Leonard Leone says that if a second flood should come and he should
get to play a modern Noah and preserve one example of everything of
importance from destruction, he would pick James Avati, who he calls
“an artist’s artist”, to represent cover art.
About Avati’s technique he says: “He knows you can make a picture extremely
realistic if you paint it five feet tall- then, when you reduce it,
everything becomes much sharper. He always brought in these enormous
paintings. He also knows that when you look at someone, you always focus
on one particular part of them, usually their eyes. That meansthat the
eyes or the head have to be drawn very sharply. That’s where the suggestion
of clarity is, the rest of the figure doesn’t need to be clear at all.”
But Avati himself says he has neverthought about things like that. To
him, the atmosfphere and the relationship between the people in the
image have always been the most important considerations.
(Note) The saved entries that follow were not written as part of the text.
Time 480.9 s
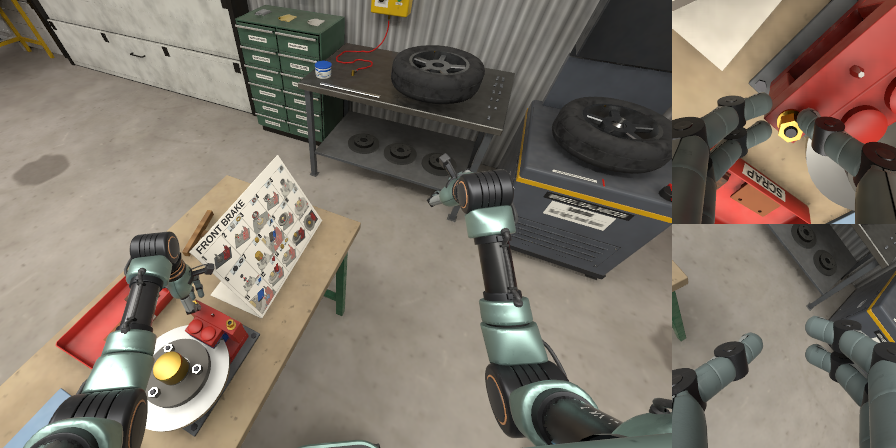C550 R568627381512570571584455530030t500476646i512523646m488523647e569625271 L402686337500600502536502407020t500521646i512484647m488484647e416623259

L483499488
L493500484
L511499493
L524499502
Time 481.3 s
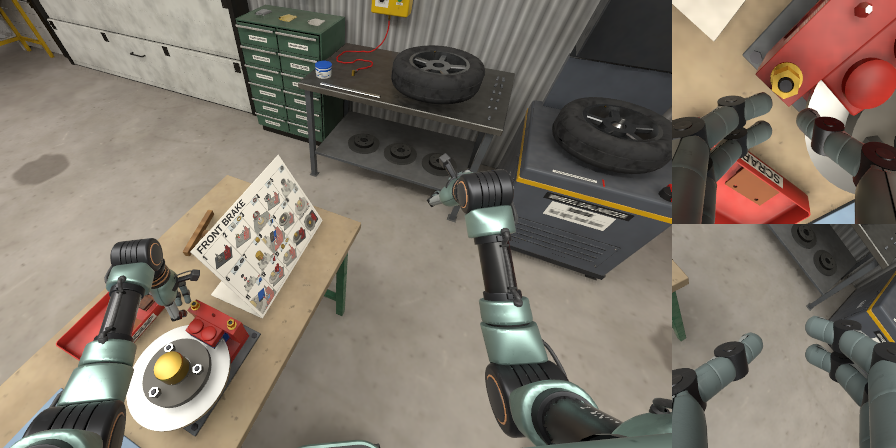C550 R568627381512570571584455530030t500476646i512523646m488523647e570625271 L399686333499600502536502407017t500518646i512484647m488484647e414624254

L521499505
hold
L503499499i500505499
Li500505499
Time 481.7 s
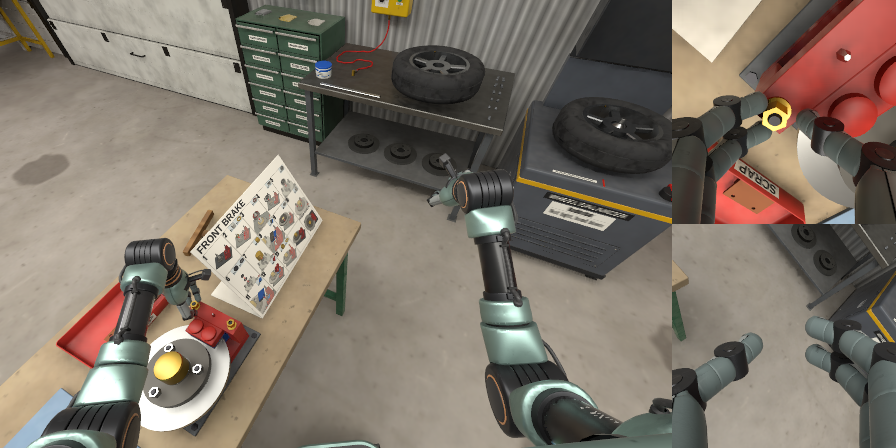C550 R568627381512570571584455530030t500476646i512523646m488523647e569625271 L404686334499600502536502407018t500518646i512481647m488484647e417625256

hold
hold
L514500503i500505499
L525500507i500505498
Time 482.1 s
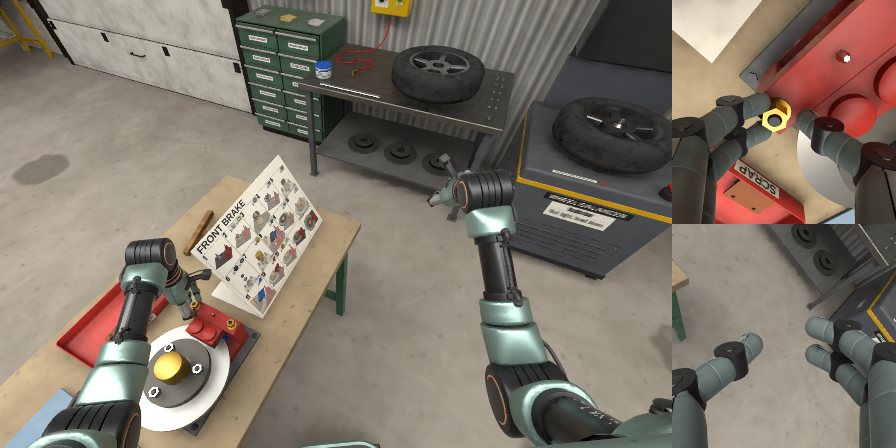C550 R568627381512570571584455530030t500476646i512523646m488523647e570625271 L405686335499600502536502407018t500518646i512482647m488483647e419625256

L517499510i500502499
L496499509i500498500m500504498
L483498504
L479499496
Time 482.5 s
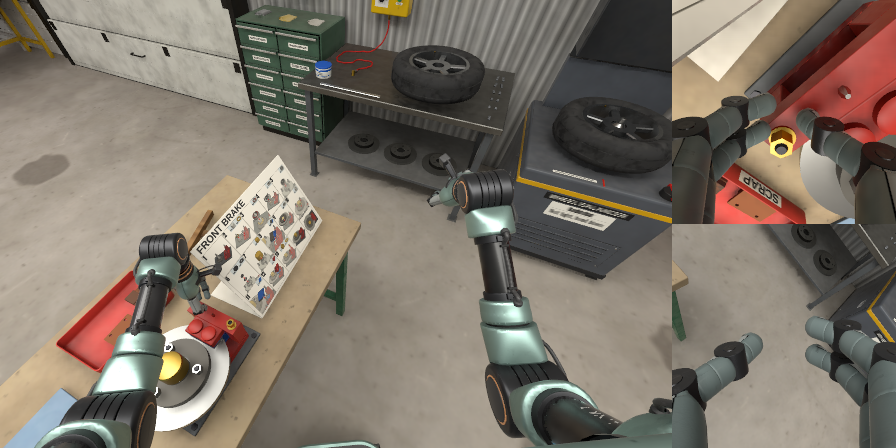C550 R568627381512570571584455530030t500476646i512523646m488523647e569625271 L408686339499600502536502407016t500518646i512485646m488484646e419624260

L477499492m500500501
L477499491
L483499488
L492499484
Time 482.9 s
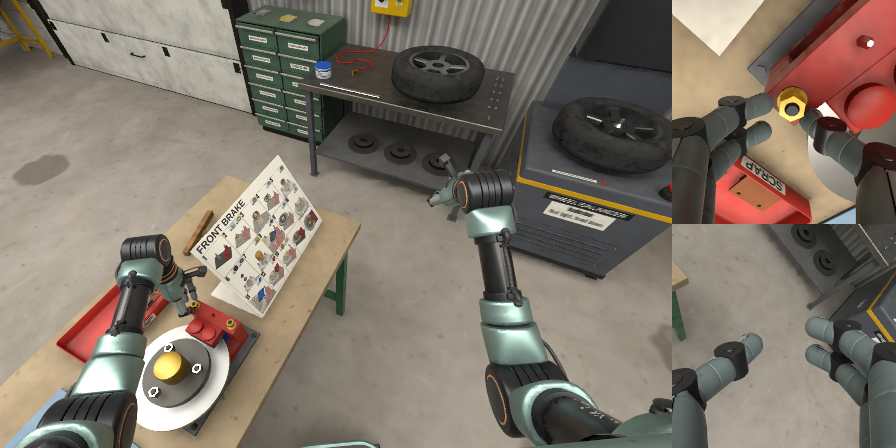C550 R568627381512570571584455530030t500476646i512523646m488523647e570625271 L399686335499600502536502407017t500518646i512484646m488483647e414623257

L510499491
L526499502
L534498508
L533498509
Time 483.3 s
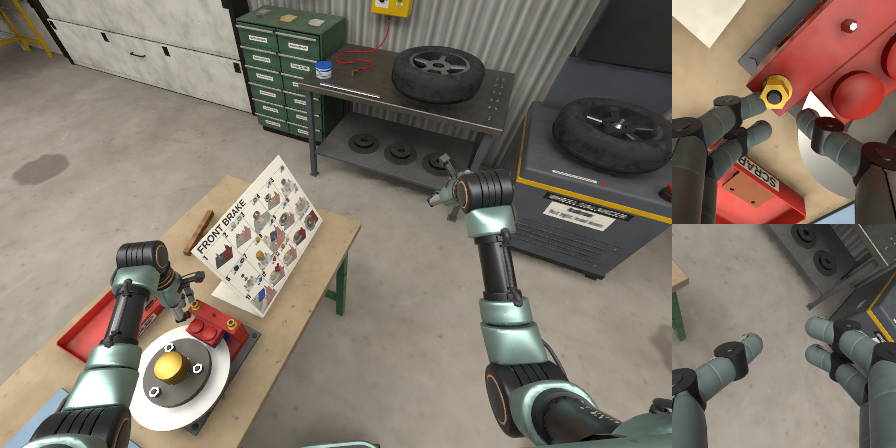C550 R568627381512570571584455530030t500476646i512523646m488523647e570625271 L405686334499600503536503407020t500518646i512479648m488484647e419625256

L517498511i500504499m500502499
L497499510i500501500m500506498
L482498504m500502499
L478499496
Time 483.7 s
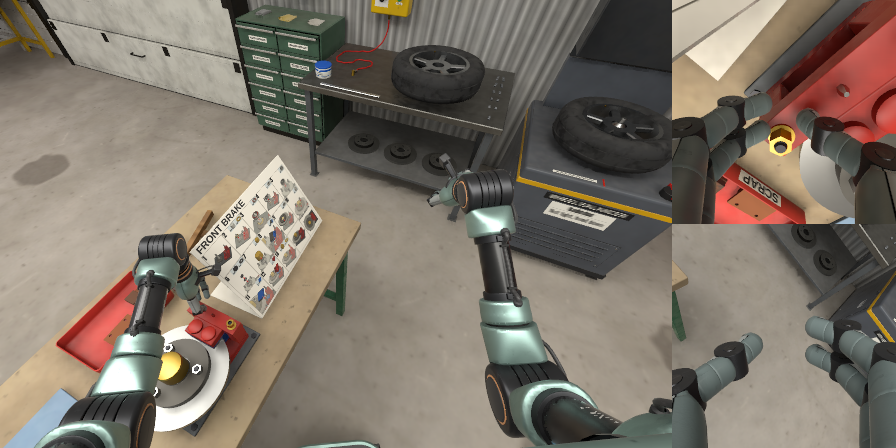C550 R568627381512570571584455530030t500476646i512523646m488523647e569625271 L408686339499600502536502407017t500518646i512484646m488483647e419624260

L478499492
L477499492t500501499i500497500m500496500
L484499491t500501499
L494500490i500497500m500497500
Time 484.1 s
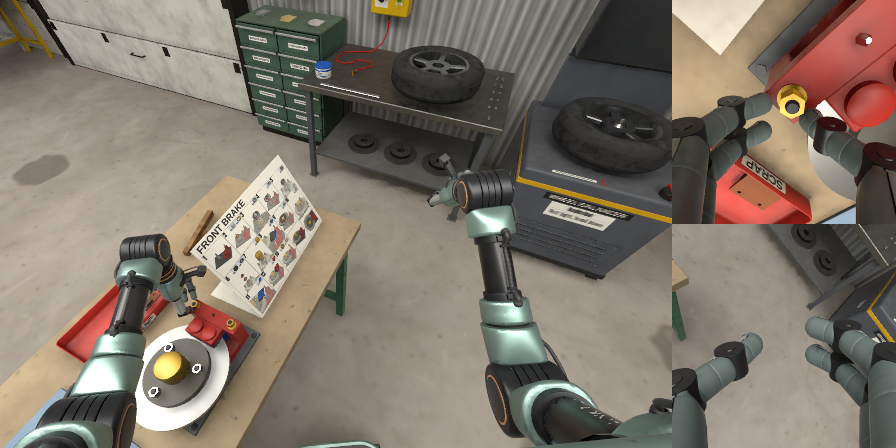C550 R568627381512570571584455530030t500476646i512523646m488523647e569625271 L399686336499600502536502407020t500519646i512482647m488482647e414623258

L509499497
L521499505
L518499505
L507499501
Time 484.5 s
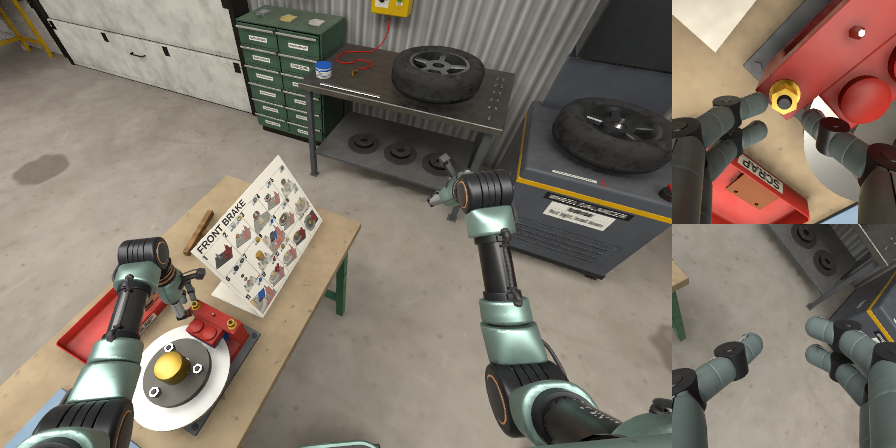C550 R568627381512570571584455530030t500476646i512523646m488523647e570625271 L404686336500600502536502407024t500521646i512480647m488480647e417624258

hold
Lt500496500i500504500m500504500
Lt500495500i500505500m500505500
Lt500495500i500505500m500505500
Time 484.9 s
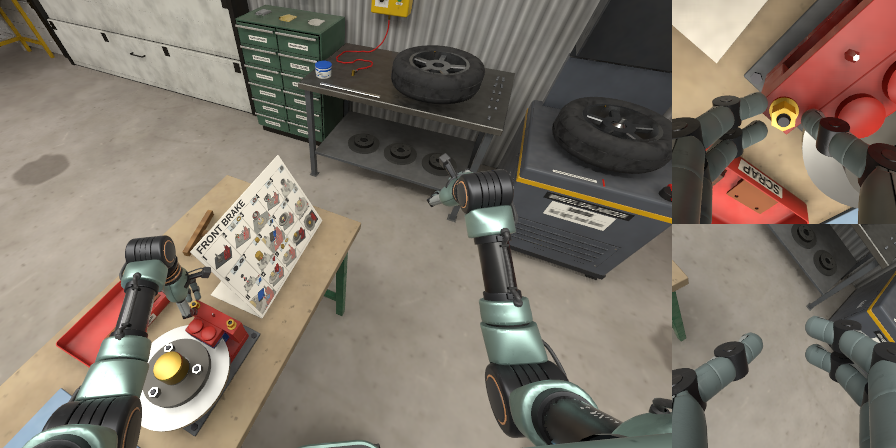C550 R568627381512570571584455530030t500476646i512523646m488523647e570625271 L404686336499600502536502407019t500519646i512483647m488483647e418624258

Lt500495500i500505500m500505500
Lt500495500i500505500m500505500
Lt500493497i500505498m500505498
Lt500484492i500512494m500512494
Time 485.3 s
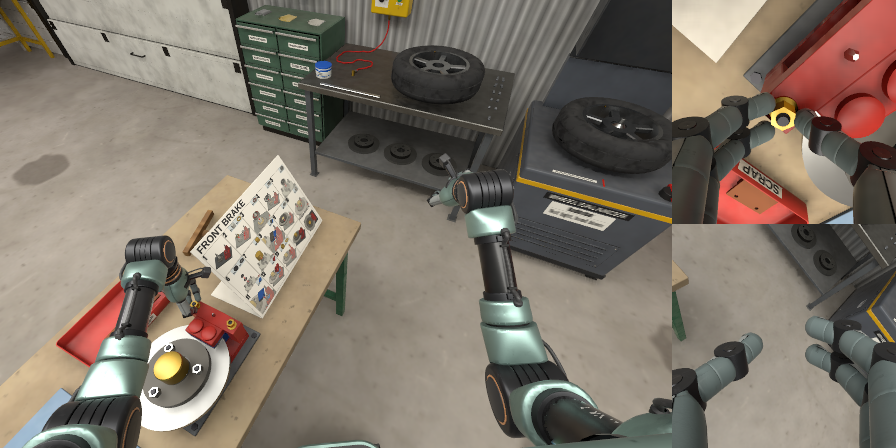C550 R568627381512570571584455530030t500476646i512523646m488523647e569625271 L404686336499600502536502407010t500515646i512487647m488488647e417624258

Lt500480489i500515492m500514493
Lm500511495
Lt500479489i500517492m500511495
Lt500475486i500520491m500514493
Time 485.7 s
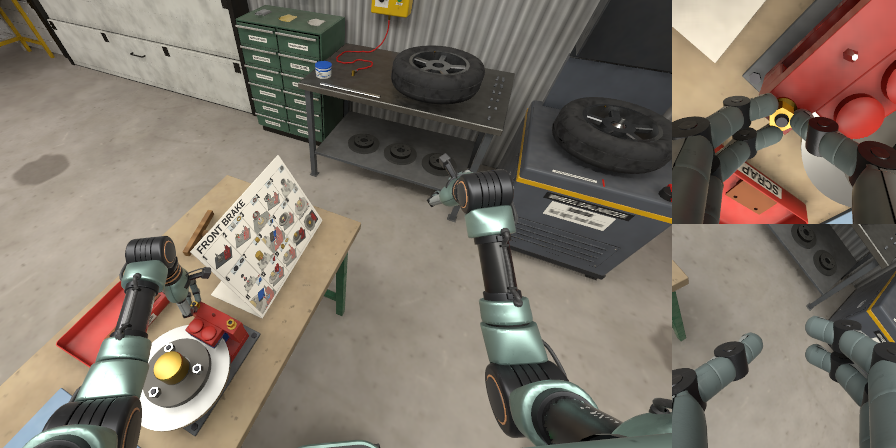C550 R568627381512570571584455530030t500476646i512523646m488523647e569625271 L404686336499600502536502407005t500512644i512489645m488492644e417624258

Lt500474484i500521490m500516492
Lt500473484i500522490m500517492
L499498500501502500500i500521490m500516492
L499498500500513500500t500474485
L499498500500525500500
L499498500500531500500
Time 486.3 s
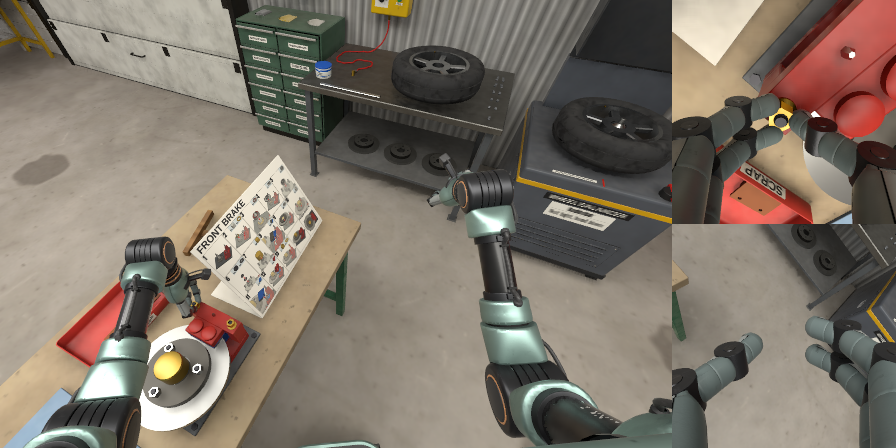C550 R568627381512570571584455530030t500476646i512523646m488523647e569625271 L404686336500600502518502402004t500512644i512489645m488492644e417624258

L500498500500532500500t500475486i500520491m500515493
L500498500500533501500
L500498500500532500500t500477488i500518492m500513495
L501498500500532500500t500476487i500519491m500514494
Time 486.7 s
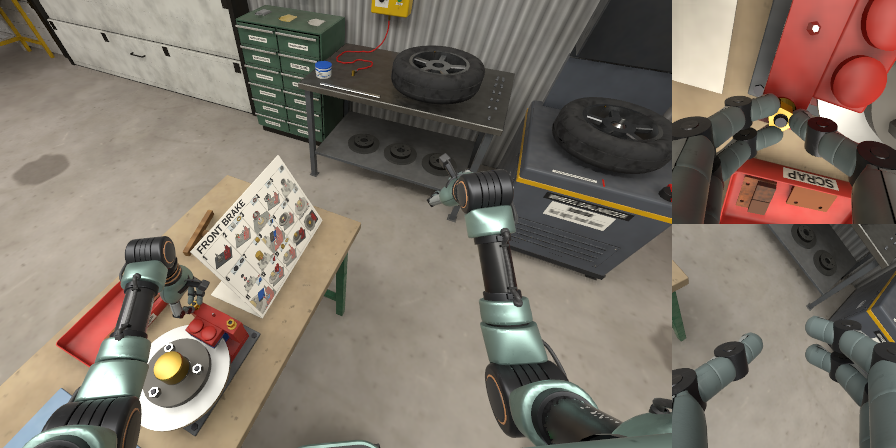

In the early ‘50s, Avati divorced Jane Hamill and remarried. He now
lives separated from his second wife, Linda. Leigh, the woman he calls
“my greatest love”,died in 1978 aged 24.
In 1981, four of Avati’s original paintings were displayed in the exhibition
“Paperbacks U.S.A.” in the Hague, Holland.
Cover artist Stanley Meltzoff sums up James Avati in this way: “Avati
stands alone, not only as the great pioneer, but also as the best of
us all, right up to today. He is the only one who counts- everyone else
just passed through.”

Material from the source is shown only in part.